Apple Will Kill the Mini-Jack
Also known as the mini-plug, mini-jack, mini-phones, the 3.5 (mm) or just the headphone jack. This thing has been around since the 1970’s [actually 1870’s!], and I’m pretty sure Apple is going to take it out back and end it within the next year. Better send the kids off!
10 Reasons why they will do it —
- It’s the main reason mobile iOS devices aren’t even thinner or smaller. Look at the Nano – almost all plug. No way they make a watch with that port. Lightning replaced the old iOS plug mainly for size, this is the next step in reducing size.
- The features of the mini-jack have already been extended by Apple as far as it can go, to pass power and controls over the 3rd ring in addition to the stereo audio.
- Mini-jack has never been known for sound quality, reliability, or interference management.
- Apple likes killing things that have become universal “lowest common denominator” standards. No one sticks up for the mini-jack anymore.
- The new thing in audio is HD digital, either from the device (Pono, Fiio, Walkman), or from an external DAC running out of the lightning port. The mini-jack doesn’t help much here, in fact most see it as a hindrance if you have to push hi-fi audio over it.
- The other new thing in audio is streaming to wireless speakers, which also doesn’t require a mini-jack.
- The 3-ring mini-jack has been the culprit in most of my iOS hardware failures over the years. I haven’t had alot, but they almost always involve the mini-jack. In talking to Apple Store employees, the mini-jack seems to be the main repair item on iOS devices, so it’s ripe for replacement.

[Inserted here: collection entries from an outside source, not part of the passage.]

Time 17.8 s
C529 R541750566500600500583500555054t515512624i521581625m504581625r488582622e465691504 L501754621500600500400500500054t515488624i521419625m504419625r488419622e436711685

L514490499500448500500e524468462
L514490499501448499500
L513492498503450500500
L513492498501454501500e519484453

- Beats and a few others are working on headphones that have an external DAC in the headphone and connect to the iOS device with a lightning connector. Beats now is Apple, and I think this is the new model for their headphones.
- Apple’s not particularly thrilled that you can use a pair of headphones circa 1982 to listen to an iOS device. 7 years ago that compatibility was needed for acceptance, but now that the whole world has portable digital music – time to buy a new kind of headphones.

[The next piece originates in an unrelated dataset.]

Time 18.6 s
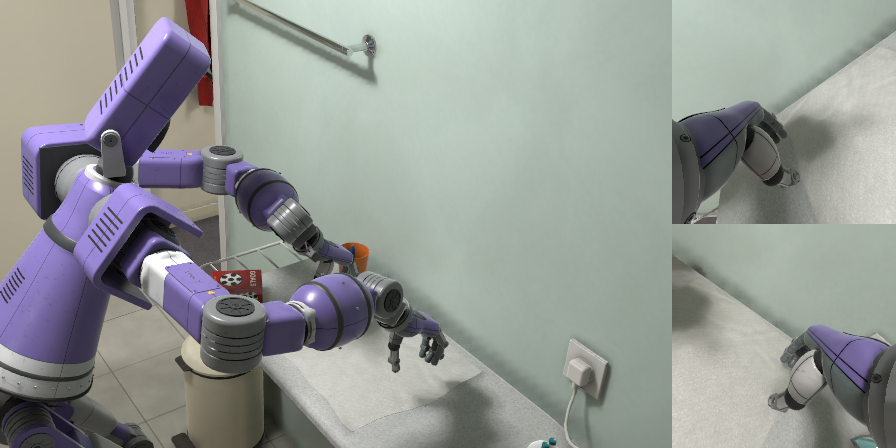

- The pushback and “outrage” over abandoning this standard (and everyone’s existing stereo crap) is something Apple can handle, and actually seems to relishes in. They will probably show how their lightning connector has much better specs and allows so many more features over the wire. They love this differentiation. They want people to see it, go ‘let me see’, and then ‘wow that’s cool’. Old timers listing the reasons this is stupid are left behind with their thumb keyboards and their floppy disks.
Bye-bye mini-jack, it’s been a good run. I think you’ll stick around on non-Apple products for the next 10-15 years but the writing is on the wall, you are about to be replaced by the lightning connector or some other digital connector.